Data aggregation

In our proposed protocol both sensing nodes and cluster-head nodes perform aggregation to remove redundant messages and reduce transmissions. Each node will aggregate received data within a certain period of time and send all accumulated data in one message. Data aggregation has been identified in [51] as a useful technique for routing in sensor networks. It aims to combine received data to reduce redundancy and minimize energy consumption by decreasing the number of transmissions. Data aggregation can be implemented in a number of ways to combine data from different sources. The simplest function is duplicate suppression in which a node forward only one copy out of multiple same received data. Other aggregation function could be any function with multiple inputs like max or min. Nodes use the max or min to transmit data within a certain range or threshold that is a point of concern. The main factors that can affect the performance of data aggregation methods are the position of the sources in the network, the number of sources, and the communication network topology. In looking at the tradeoffs involved when applying data aggregation we consider three measures that affect the overall protocol performance [19]:

1. Energy savings: by aggregating the messages sent from sources, transmissions to the sink will be fewer leading to more energy savings.

2. Delay: "data from nearer sources may have to be held back at intermediate node in order to be aggregated with data coming from sources that are farther away." Data from nearer sources will get to sink before data from farther resources if no aggregation is applied.

The worst delay time due to aggregation is proportional to the number of hops between the sink and the nearest node. Besides the

distance between the source and the sink, the delay time depends on the aggregation functions.

3. Robustness: data aggregation makes routing protocols more robust.

Due to data aggregation, the marginal energy cost of connecting additional dynamics in the sensed phenomena.

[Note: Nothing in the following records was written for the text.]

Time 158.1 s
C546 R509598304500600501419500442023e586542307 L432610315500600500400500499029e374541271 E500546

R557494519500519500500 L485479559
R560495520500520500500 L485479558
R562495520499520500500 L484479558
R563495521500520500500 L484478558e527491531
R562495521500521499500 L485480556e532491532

Data aggregation is critical when multi-paths are used to transmit data, it is likely that multiple copies of a data event arrive at the same data forwarding node. By dropping the later arrived copies at this point, transmission overhead can be reduced.

4.3 Simulation

In order to implement the new routing protocol and study its properties, we have used a sensor network simulator called "SenSor" [54]. SenSor is a realistic and scalable Python based sensor networks simulator. In SenSor each sensor node runs in its own thread and behaves like a real sensor. SenSors have a fixed API, with customizable internals. This enables us to experiment with different algorithms for managing the network topology, fault management and so on, within the same simulation. Sensors are modelled as a pool of concurrent, communicating threads. Individual sensors are being able to:

 Gather and process data from a model environment;

 locate and communicate with their (geographically or otherwise) nearest neighbours and

 Determine whether they are operating "correctly" and act accordingly to alter the network topology.

Separate interfaces gather information from the network and display it.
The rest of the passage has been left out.